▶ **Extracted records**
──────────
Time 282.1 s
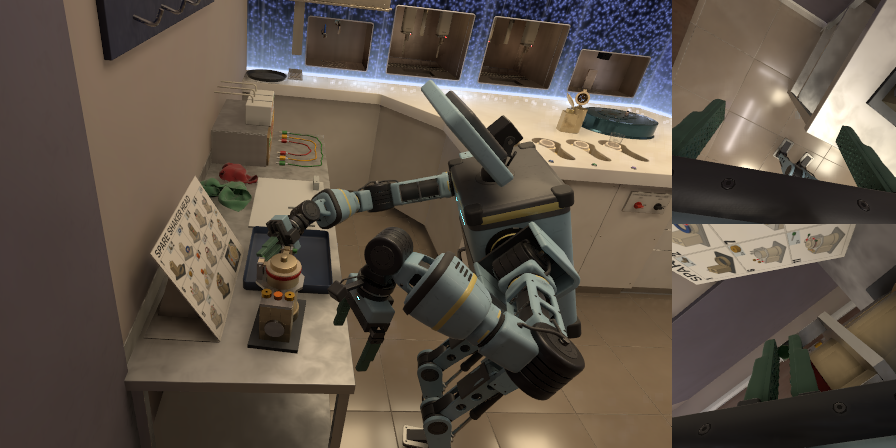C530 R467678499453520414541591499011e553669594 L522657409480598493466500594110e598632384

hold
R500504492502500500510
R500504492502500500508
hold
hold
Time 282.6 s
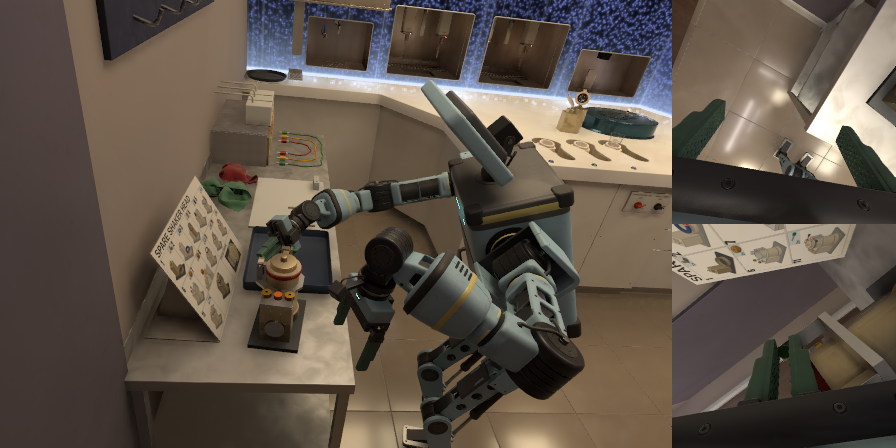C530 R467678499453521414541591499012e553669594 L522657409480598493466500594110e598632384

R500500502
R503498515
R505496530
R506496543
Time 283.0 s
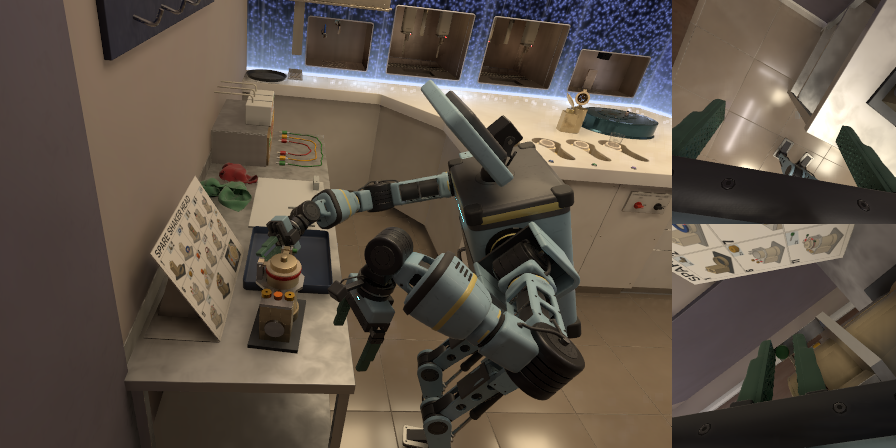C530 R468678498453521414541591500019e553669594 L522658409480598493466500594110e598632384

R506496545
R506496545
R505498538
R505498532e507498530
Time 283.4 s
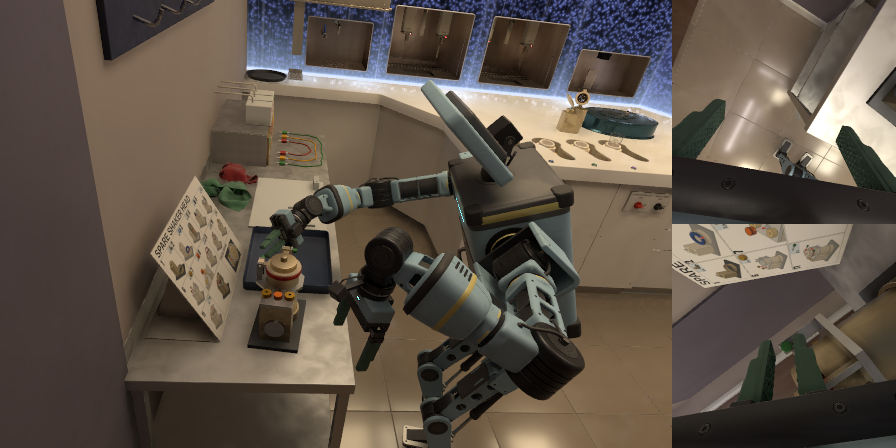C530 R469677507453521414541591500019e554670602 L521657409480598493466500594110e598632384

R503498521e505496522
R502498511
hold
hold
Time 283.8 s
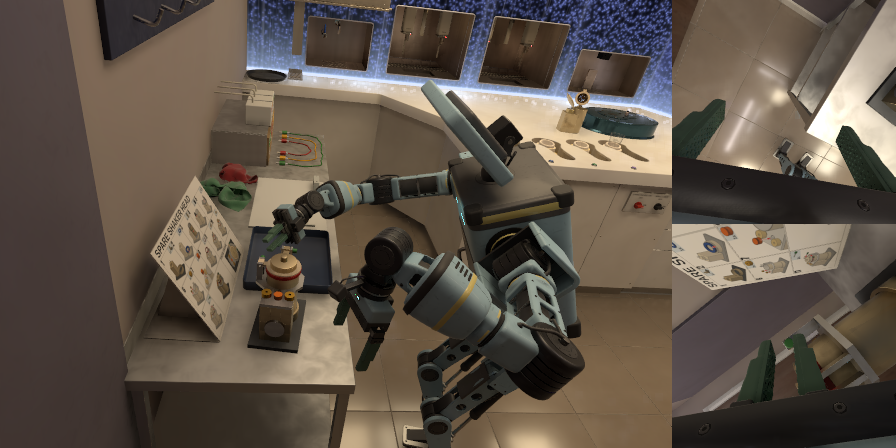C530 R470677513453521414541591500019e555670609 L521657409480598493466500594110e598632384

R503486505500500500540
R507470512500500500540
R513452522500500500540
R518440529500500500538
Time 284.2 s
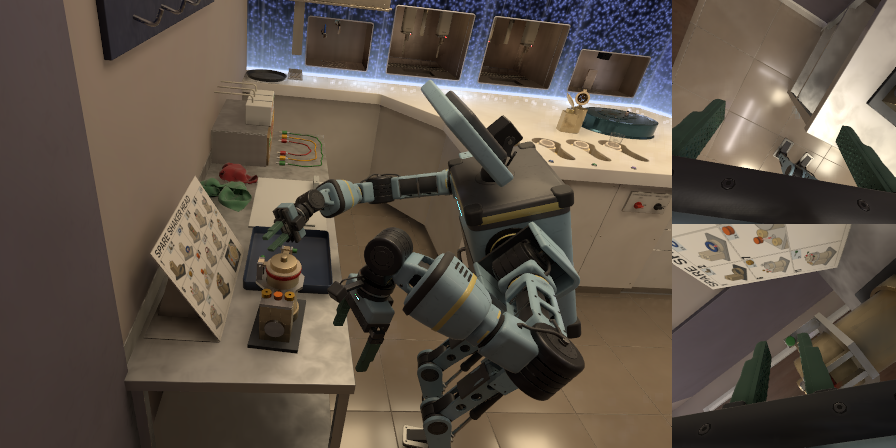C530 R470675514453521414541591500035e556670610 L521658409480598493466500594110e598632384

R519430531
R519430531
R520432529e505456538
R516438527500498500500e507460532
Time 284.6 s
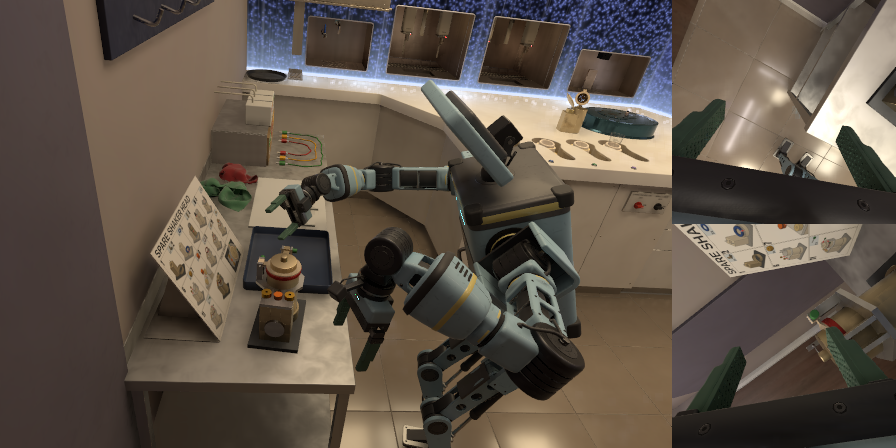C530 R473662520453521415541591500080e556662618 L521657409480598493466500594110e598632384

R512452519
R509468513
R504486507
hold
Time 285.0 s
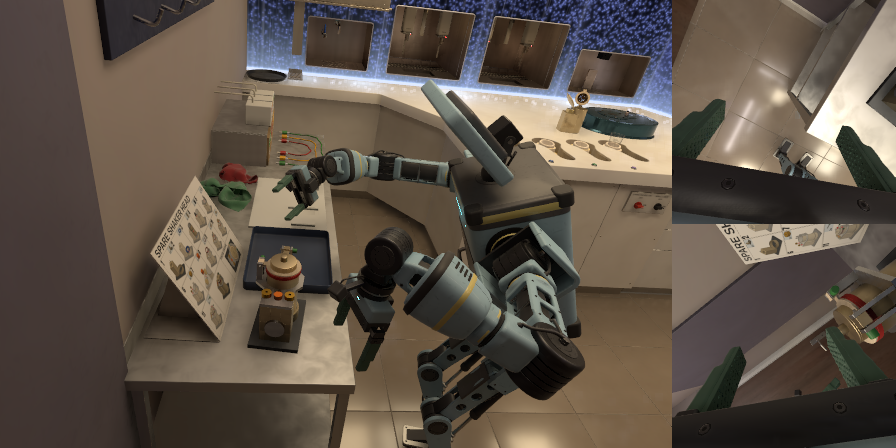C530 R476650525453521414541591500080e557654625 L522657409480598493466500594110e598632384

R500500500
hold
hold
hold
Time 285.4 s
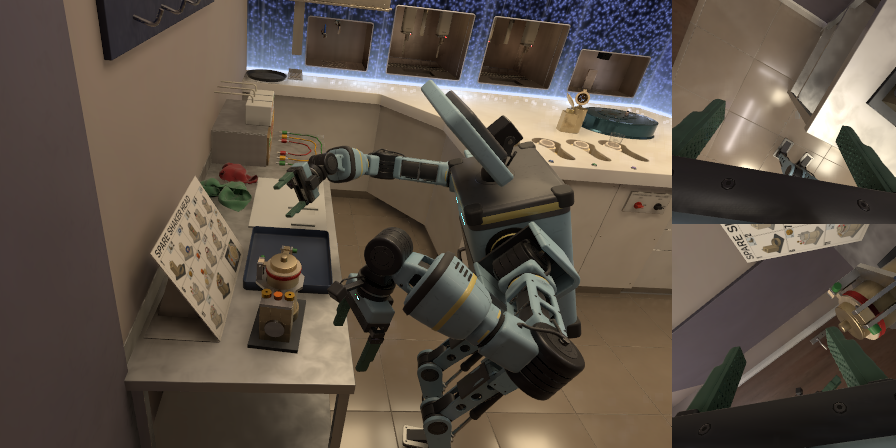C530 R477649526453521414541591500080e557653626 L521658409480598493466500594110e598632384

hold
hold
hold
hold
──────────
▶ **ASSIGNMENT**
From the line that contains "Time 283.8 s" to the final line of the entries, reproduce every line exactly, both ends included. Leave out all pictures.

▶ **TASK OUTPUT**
Time 283.8 s
C530 R470677513453521414541591500019e555670609 L521657409480598493466500594110e598632384

R503486505500500500540
R507470512500500500540
R513452522500500500540
R518440529500500500538
Time 284.2 s
C530 R470675514453521414541591500035e556670610 L521658409480598493466500594110e598632384

R519430531
R519430531
R520432529e505456538
R516438527500498500500e507460532
Time 284.6 s
C530 R473662520453521415541591500080e556662618 L521657409480598493466500594110e598632384

R512452519
R509468513
R504486507
hold
Time 285.0 s
C530 R476650525453521414541591500080e557654625 L522657409480598493466500594110e598632384

R500500500
hold
hold
hold
Time 285.4 s
C530 R477649526453521414541591500080e557653626 L521658409480598493466500594110e598632384

hold
hold
hold
hold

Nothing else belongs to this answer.